StatsD update to docker-scout

May 22 Bullet_white By Mark Bullet_white Posted in Updates, HowTo Bullet_white Comments Comments

We've all been exploring Docker lately, and back in March, we published Monitoring Docker with docker-scout with how to get started with Scout and Docker.

statsd

Today, we are excited to announce that we updated this container to include StatsD. Just like in our previous post, Rails App Monitoring (APM) with StatsD, we've made StatsD ridiculously easy to setup. Simply add the scout-docker container to your existing infrastructure and quickly start working with StatsD across all your containers. Here's how it works:

Implementation

1Create a configuration file

Create a file called scoutd.yml (or copy our template). Your account_key is required, all other values are optional. For a list of options, see our scoutd help page.

account_key: YOUR_SCOUT_ACCOUNT_KEY

2Run the docker image

Run the scout image, mounting the scoutd.yml file. Running the image will first download the image, if it is not already locally available. Run the following command in the directory containing your scoutd.yml file:

docker run -d --name scout-agent \
    -v /proc:/host/proc:ro \
    -v /etc/mtab:/host/etc/mtab:ro \
    -v /var/run/docker.sock:/host/var/run/docker.sock:ro \
    -v `pwd`/scoutd.yml:/etc/scout/scoutd.yml \
    --net=host --privileged scoutapp/docker-scout

Full docker-scout docs are on our help site.

3Testing

First, log into the scout-agent container via this command:

 docker exec -it scout-agent /bin/bash

Next, let's send some foo to our StatsD instance.

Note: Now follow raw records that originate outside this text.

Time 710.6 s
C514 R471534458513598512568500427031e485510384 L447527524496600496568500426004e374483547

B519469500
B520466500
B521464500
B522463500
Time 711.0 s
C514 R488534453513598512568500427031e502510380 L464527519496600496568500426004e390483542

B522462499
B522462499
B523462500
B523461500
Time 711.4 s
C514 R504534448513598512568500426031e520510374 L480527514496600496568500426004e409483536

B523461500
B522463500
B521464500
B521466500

 echo "foo:1|c" | nc -u -w0 172.17.42.1 8125

Repeat that command a few times, just to make sure we're reporting lots of foo. Jump over to your Scout account and you'll see foo as a custom metric in your docker host server page.

4Other Containers

Sending metrics from inside the scout-docker container proves basic functionality - but the rubber really hits the road when we can start sending StatsD metrics from other containers.

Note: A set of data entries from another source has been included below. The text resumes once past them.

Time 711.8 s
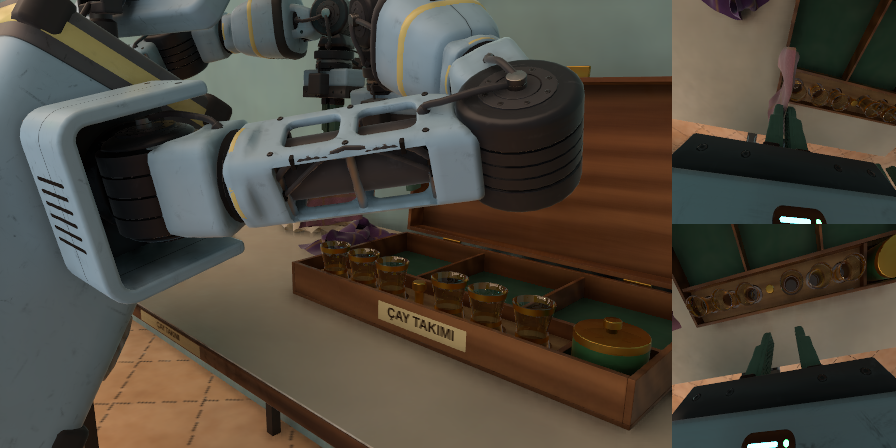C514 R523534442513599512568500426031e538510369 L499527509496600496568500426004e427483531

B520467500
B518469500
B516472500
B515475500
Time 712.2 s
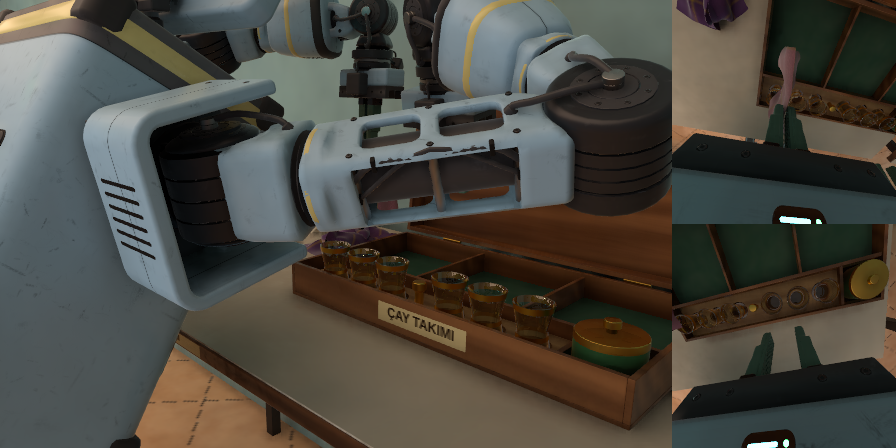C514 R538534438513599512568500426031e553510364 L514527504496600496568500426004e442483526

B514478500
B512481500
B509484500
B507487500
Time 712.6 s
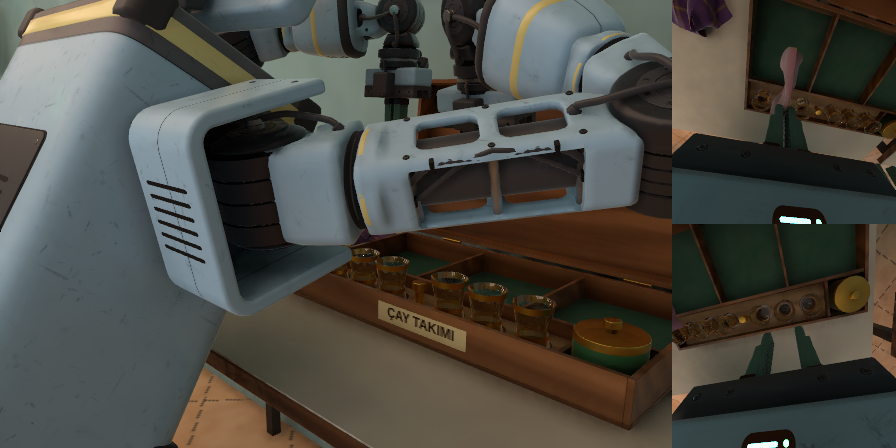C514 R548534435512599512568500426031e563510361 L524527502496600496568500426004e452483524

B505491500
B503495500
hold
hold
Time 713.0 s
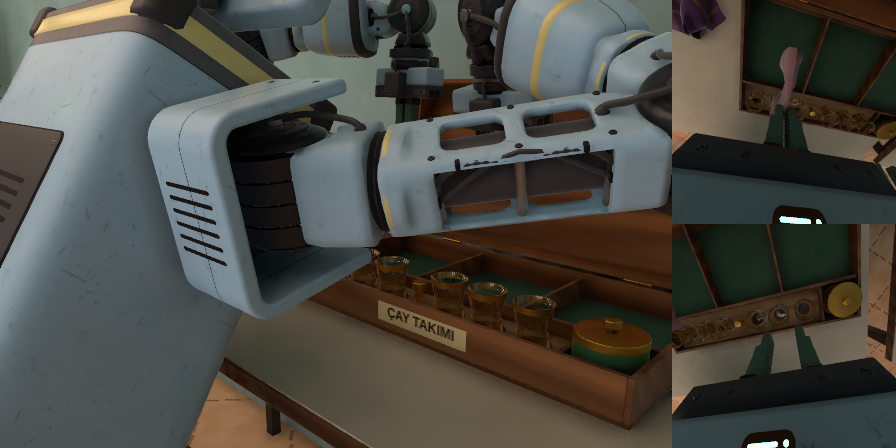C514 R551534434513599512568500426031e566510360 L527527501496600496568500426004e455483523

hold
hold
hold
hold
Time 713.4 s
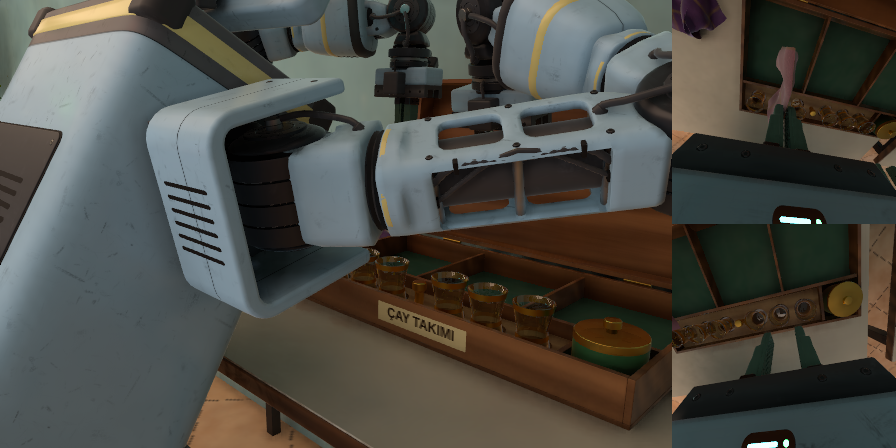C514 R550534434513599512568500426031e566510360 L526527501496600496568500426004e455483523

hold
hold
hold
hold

We're going to take advantage of the IP address that Docker uses internally to communication between containers. The default scoutd.yaml file is already setup to handle this.

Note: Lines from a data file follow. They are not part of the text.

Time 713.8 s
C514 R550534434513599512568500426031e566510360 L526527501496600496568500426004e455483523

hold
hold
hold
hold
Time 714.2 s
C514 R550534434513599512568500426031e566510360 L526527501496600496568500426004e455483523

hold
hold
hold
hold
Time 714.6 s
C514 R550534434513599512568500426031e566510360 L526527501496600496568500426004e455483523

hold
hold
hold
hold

Next, log into one of your other containers, and send this command a few times:

 echo "bar:1|c" | nc -u -w0 172.17.42.1 8125

Give it a minute or so and there's our bar metric ready for action!

Note: For any existing containers that are already using StatsD, you'll have to update their StatsD IP address to point to the scoutd aggregator at 172.17.42.1.

As with any metric in Scout, you can now setup triggers (to generate alerts) on these new custom metrics. Our previous post had a great example if you need a quick refresher.

Conclusion

As you can tell, we think StatsD is awesome! We're having a lot of fun seeing where it can be used and how we can provide more value to our customers.

With one simple docker run command, and minimal configuration, we've been able to add powerful, customizable metrics to any existing Docker infrastructure.